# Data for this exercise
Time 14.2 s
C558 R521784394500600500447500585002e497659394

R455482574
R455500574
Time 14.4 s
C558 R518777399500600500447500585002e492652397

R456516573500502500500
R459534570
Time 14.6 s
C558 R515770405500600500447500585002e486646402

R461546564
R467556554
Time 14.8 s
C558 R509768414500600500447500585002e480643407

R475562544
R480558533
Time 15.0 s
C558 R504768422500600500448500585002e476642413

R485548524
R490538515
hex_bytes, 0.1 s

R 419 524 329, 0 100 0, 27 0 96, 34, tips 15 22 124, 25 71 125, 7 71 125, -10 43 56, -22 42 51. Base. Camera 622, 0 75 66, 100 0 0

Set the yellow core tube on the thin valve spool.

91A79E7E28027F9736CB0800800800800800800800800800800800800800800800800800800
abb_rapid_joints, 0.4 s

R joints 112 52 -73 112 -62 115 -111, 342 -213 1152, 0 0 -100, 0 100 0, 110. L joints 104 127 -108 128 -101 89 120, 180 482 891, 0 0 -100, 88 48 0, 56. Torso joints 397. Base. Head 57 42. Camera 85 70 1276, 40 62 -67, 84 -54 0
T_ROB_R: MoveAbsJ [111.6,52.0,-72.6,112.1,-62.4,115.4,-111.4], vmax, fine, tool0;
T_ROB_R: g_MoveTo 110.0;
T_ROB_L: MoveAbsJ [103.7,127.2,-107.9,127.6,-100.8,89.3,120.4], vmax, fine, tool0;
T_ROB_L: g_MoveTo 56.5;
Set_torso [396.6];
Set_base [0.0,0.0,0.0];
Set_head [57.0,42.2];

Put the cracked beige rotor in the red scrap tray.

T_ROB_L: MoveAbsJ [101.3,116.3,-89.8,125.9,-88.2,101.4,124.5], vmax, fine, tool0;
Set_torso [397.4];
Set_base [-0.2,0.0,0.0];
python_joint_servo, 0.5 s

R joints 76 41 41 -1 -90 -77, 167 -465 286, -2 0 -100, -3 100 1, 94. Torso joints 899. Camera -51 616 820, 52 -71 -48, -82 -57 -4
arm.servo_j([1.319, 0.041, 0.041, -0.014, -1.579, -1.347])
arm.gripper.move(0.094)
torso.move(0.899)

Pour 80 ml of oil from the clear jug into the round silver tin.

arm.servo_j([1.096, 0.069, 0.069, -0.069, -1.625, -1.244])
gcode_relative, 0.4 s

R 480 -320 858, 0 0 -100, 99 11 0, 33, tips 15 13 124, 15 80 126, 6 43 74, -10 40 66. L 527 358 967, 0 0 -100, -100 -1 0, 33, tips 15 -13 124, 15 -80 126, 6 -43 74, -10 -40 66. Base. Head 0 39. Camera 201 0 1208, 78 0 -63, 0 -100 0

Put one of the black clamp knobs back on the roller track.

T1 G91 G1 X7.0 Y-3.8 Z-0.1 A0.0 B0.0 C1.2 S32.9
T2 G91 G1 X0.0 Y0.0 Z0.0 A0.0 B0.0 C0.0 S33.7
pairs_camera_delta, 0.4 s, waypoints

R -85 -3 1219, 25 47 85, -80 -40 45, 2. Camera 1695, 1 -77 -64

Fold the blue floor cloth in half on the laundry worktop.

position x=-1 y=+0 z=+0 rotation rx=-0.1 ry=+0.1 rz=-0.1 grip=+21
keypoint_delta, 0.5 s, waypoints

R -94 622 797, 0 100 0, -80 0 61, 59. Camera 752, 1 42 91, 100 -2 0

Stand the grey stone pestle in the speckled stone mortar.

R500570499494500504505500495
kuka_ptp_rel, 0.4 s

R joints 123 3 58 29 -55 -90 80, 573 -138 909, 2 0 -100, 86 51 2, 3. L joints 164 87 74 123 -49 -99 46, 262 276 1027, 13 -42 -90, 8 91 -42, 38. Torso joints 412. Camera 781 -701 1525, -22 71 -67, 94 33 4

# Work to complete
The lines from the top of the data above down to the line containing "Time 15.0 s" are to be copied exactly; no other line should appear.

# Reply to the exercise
Time 14.2 s
C558 R521784394500600500447500585002e497659394

R455482574
R455500574
Time 14.4 s
C558 R518777399500600500447500585002e492652397

R456516573500502500500
R459534570
Time 14.6 s
C558 R515770405500600500447500585002e486646402

R461546564
R467556554
Time 14.8 s
C558 R509768414500600500447500585002e480643407

R475562544
R480558533
Time 15.0 s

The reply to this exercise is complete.